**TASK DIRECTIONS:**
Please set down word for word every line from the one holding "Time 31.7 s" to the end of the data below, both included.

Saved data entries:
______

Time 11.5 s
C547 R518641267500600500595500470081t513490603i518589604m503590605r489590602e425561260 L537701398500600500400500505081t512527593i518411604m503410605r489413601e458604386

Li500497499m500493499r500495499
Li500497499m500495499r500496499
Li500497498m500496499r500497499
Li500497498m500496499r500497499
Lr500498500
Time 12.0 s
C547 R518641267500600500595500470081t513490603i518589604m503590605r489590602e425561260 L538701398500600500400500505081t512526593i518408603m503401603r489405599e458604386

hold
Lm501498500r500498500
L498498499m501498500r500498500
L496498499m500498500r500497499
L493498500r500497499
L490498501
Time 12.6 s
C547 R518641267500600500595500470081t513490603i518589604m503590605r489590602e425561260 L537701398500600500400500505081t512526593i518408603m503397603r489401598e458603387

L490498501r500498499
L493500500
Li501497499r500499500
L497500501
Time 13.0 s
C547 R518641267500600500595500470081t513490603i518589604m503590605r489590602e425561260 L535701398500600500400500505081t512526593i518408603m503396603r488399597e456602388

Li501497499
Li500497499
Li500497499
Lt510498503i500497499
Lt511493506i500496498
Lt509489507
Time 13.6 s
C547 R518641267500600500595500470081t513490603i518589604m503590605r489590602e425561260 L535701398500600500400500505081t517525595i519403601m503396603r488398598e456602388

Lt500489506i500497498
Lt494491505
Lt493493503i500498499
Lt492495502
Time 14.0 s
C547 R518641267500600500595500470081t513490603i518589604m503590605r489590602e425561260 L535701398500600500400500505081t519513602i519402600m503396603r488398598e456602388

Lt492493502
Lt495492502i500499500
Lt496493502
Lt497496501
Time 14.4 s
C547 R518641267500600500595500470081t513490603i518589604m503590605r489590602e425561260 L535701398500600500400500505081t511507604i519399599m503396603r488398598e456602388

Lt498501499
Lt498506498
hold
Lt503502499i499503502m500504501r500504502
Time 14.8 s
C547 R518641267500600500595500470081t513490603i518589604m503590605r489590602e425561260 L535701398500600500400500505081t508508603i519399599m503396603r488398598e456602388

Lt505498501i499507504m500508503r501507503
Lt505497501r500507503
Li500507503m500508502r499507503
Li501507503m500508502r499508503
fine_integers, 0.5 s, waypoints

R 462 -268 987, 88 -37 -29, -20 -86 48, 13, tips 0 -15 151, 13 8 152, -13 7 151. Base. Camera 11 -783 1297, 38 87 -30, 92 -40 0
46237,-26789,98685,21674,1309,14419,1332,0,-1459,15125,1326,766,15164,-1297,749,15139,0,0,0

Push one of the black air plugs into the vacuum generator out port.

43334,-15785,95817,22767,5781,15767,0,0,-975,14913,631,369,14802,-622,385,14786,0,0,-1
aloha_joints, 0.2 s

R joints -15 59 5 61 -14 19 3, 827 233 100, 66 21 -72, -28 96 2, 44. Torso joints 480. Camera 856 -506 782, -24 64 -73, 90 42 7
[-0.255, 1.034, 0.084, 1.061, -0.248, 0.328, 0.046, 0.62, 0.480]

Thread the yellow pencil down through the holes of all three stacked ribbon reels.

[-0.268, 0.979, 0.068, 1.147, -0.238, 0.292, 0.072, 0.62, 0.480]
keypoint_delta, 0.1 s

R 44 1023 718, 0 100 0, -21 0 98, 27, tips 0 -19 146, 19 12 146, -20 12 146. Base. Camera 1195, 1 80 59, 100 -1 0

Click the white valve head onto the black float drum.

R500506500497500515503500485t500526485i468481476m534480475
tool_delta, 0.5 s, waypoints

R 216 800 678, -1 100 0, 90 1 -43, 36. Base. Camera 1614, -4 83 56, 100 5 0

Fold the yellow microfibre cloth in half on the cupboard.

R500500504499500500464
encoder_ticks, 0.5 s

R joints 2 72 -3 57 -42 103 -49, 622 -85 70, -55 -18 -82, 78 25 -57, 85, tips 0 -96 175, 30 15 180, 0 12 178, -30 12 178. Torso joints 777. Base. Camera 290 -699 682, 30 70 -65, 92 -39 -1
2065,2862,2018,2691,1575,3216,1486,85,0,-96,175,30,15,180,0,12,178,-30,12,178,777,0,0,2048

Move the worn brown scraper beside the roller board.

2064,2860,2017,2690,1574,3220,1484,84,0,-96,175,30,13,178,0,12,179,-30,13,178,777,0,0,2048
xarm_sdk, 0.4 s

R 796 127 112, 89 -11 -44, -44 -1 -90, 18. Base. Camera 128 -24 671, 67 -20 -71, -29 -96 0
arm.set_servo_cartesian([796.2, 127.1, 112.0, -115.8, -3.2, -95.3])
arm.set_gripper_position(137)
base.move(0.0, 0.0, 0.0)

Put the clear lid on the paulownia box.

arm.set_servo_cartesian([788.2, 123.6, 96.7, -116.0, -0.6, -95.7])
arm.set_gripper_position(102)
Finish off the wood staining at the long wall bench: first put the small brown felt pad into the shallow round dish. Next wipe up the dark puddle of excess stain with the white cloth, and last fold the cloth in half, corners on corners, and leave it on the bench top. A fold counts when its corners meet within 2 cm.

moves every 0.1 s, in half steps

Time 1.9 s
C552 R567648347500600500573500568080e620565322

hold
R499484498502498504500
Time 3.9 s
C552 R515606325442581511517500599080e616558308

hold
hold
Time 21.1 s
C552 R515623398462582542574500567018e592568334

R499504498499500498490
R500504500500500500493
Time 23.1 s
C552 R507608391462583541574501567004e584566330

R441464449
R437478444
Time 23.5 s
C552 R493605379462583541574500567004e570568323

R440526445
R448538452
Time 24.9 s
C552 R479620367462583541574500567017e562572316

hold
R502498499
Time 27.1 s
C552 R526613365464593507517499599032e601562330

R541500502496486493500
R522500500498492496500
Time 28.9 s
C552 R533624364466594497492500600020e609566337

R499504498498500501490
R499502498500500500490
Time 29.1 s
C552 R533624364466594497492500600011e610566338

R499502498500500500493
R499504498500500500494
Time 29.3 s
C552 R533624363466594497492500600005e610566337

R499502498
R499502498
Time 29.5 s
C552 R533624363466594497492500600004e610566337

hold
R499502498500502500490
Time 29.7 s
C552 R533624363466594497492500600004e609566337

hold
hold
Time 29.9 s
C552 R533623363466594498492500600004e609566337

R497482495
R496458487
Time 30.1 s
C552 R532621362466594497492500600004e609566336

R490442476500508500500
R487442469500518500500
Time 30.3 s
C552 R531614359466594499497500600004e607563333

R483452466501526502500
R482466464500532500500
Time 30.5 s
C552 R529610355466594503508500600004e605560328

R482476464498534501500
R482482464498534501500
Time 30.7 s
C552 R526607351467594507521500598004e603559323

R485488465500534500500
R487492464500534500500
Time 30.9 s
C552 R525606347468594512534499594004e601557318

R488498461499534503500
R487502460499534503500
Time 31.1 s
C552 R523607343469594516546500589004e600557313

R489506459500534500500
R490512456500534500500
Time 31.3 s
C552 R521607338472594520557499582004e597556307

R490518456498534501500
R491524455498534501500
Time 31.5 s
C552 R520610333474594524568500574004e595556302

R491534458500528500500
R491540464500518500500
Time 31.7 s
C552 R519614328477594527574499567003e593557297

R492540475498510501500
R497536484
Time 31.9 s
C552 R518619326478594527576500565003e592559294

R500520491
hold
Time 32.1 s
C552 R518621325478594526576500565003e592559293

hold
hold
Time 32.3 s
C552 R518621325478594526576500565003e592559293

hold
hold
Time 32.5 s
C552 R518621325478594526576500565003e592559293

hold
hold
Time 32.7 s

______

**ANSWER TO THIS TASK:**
Time 31.7 s
C552 R519614328477594527574499567003e593557297

R492540475498510501500
R497536484
Time 31.9 s
C552 R518619326478594527576500565003e592559294

R500520491
hold
Time 32.1 s
C552 R518621325478594526576500565003e592559293

hold
hold
Time 32.3 s
C552 R518621325478594526576500565003e592559293

hold
hold
Time 32.5 s
C552 R518621325478594526576500565003e592559293

hold
hold
Time 32.7 s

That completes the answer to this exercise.